Example methods, apparatus, systems, and articles of manufacture to monitor heat exchangers and associated reservoirs are disclosed herein. Further examples and combinations thereof include the following:
Example 1 includes an apparatus comprising memory, instructions, and programmable circuitry to execute the instructions to detect, based on outputs of a sensor associated with a first reservoir, a coolant level of the first reservoir, the first reservoir removably coupled to a second reservoir, the first reservoir to supply coolant to the second reservoir, predict, based on the coolant level, a characteristic associated with operation of a cooling device fluidly coupled to the second reservoir, and cause an output to be presented at a user device based on the predicted characteristic.
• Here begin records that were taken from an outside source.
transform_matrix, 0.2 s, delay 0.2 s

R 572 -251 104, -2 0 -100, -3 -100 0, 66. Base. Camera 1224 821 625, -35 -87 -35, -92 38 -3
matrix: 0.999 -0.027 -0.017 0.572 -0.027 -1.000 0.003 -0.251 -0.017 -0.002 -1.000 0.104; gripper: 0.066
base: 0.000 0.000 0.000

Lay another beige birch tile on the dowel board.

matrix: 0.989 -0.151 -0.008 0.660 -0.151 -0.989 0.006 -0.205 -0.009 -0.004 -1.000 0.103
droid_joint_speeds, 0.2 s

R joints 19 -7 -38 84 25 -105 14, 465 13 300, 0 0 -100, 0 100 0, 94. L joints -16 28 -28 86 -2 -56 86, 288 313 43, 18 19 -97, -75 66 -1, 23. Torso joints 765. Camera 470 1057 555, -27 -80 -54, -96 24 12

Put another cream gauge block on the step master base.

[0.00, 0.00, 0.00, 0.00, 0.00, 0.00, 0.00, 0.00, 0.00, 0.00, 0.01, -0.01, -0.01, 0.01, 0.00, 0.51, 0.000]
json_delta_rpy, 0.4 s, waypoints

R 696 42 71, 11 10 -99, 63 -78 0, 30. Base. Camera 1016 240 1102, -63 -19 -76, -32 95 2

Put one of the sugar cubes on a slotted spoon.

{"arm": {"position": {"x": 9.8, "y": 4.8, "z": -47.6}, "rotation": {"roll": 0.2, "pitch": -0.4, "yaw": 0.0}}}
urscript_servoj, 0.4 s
Example 2 includes the apparatus of example 1, wherein the programmable circuitry is to execute a machine learning model to predict the characteristic, the coolant level defining an input to the machine learning model.
Example 3 includes the apparatus of example 1, wherein the cooling device includes a liquid assisted air cooling (LAAC) heat exchanger, an in-row cooling distribution unit (CDU), an in-rack CDU, or an immersion tank.
Example 4 includes the apparatus of example 1, wherein the predicted characteristic corresponds to at least one of a coolant anomaly associated with the coolant, a hardware anomaly associated with the cooling device, or a remaining useful life of the cooling device.
Example 5 includes the apparatus of example 4, wherein the coolant anomaly includes at least one of evaporation of the coolant, overheating of the coolant, leakage of the coolant, or a pressure drop of the coolant.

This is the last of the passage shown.